According to leading epidemiologist Dr. Shanna Swan (Icahn School of Medicine at Mount Sinai, Department of Environmental Medicine and Public Health) penises are shrinking — and climate change is to blame. In fact, a host of reproductive problems in both sexes, from erectile dysfunction to infertility, are being spurred by pollution. Chemicals, particularly phthalates, are contributing to our progenitive woes. The issue has become so stark that in some countries, Swan writes, the average 20-something is less fertile than her grandmother was at 35.
Lucky for the Clown, he was born in the late 1800’s, thus avoiding the “penis shrinking” phthalates (pronounced “fpssthsstalattes”) so common today in our toys, cosmetics, detergents, packaging and dildos (irony alert!). The Clown is not gloating, exactly, but instead is gloating specifically.
Those who deny that climate change is real, or that it isn’t mostly caused by the parasites referred to as humans and by carbon emissions caused by the manufacture of dildos and other toys, should take this latest news with some degree of alarm. If size matters, then for every male born after 1980, the fact that his member doesn’t seem to measure up in the locker room with the members of the older members of the club, this is no illusion.
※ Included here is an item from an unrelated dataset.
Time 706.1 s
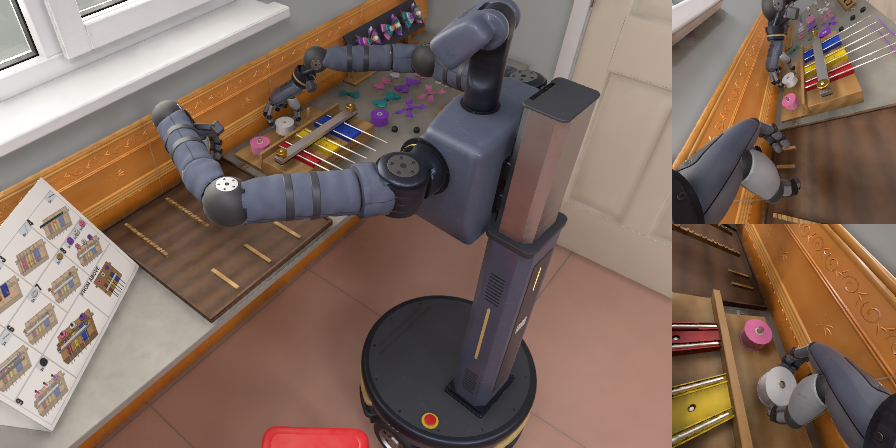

It’s likely the reason that these younger men are compensating by driving enormous SUVs that pollute at extraordinary levels and whose upholstery is chock-a-block full of phthalates. Their children, with even greater small penis problems, will not be happy.
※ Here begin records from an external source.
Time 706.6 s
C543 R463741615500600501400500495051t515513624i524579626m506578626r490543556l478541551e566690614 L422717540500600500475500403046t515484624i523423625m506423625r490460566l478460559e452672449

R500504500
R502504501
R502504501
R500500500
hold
To be fair, what global warming has to do with phthalates is not made clear in Dr. Swan’s statement. The Clown, however, never one to ignore a juicy blog topic, isn’t searching for the exact answer for fear that the connection will be less than compelling.
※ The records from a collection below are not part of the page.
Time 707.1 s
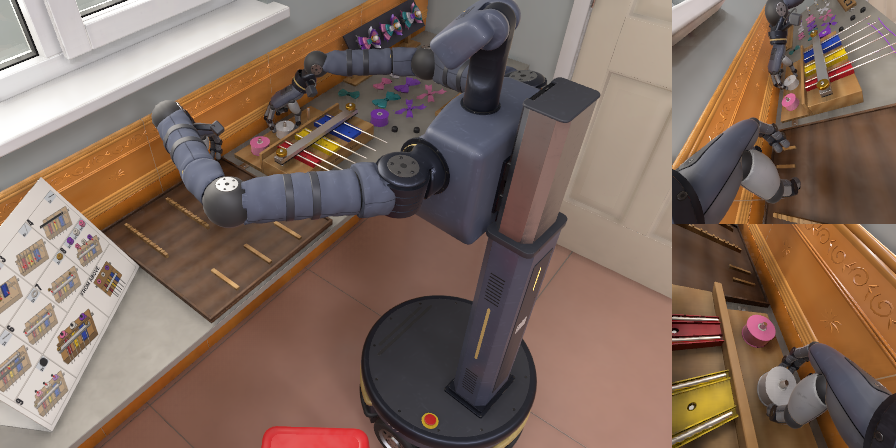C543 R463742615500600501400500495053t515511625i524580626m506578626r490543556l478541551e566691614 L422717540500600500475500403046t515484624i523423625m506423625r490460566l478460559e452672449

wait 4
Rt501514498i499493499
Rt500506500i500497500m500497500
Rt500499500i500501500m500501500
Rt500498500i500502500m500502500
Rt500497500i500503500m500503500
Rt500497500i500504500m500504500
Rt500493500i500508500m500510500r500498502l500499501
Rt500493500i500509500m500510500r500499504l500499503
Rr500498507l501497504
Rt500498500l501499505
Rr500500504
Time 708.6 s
As the infomercial announcers say, “But, wait, there’s more.”
Sperm counts are dropping as well. As a trend, the role of men in human endeavors is, apparently, slowly disappearing and none too soon, according to the more strident feminists.
While the bleaching and death of coral reefs, rising seas, significantly more dangerous storms, the demise of plankton, shrinking habitats for polar bears and desertification of once lush farm land haven’t caused leaders the world (mostly men) to take immediate climate change action, shrinking penis size will likely do the trick. It would seem to be the one climate change result that will concentrate one’s attention, assuming that one is male.
On the upside, shrinking penises will make the aforementioned erectile dysfunction less of a big deal, given that, at a certain point, the the difference in size of the erect versus the flaccid penis will be imperceptible. And too, by the time such comparisons are moot, decades from present, female scientists will have perfected sperm in a test tube that can be sold directly to those women wishing to have children. They could package the manufactured semen in disposable dildo-shaped squirt bottles just for old-time’s sake when young fecund women had to date numerous jerks before deciding on one with whom to create babies. The only reason to keep a man around in that future is to parallel park the family van.
Now, before all of my male readers rush out and murderously descend on manufacturers who use phthalates in their products, you should know that the Clown has discovered a counter-measure, extracted from a rare Brazilian jungle plant called pctzequatl (pronounced “pct-zeq-uant-l). This extract, squeezed from the roots of the plant by native Indians from the Zyqunthphymi (pronounced sy-qun-th-ph-yummi) tribe who, for centuries, have used the extract to induce penis growth in tapiers, a favorite food source and whose penises are considered a delicacy.
The Clown, using his extraordinary biochemistry skills, a working knowledge of the global supply chain and a brilliant marketing talent is creating an over-the-counter version of the extract that will soon be available via the Internet. The price, yet to be determined, will be based on demand and the Clown predicts that it will be quite dear. As with any new product, the marketing department is testing various brand names for efficacy. The current front runners include: Long Wong Silver, Phthalates-ex, Wee-No-More and Zepupruditaq.
Watch this space for announcements regarding availability.
Observoid of the Day: The absurd rumor that Biden will restrict red meat consumption to four pounds per person per year, sent large numbers of panicked republicans to buy 16 Quarter Pounders to stock their freezers.
Whew! Dodged that bullet by…three decades or so.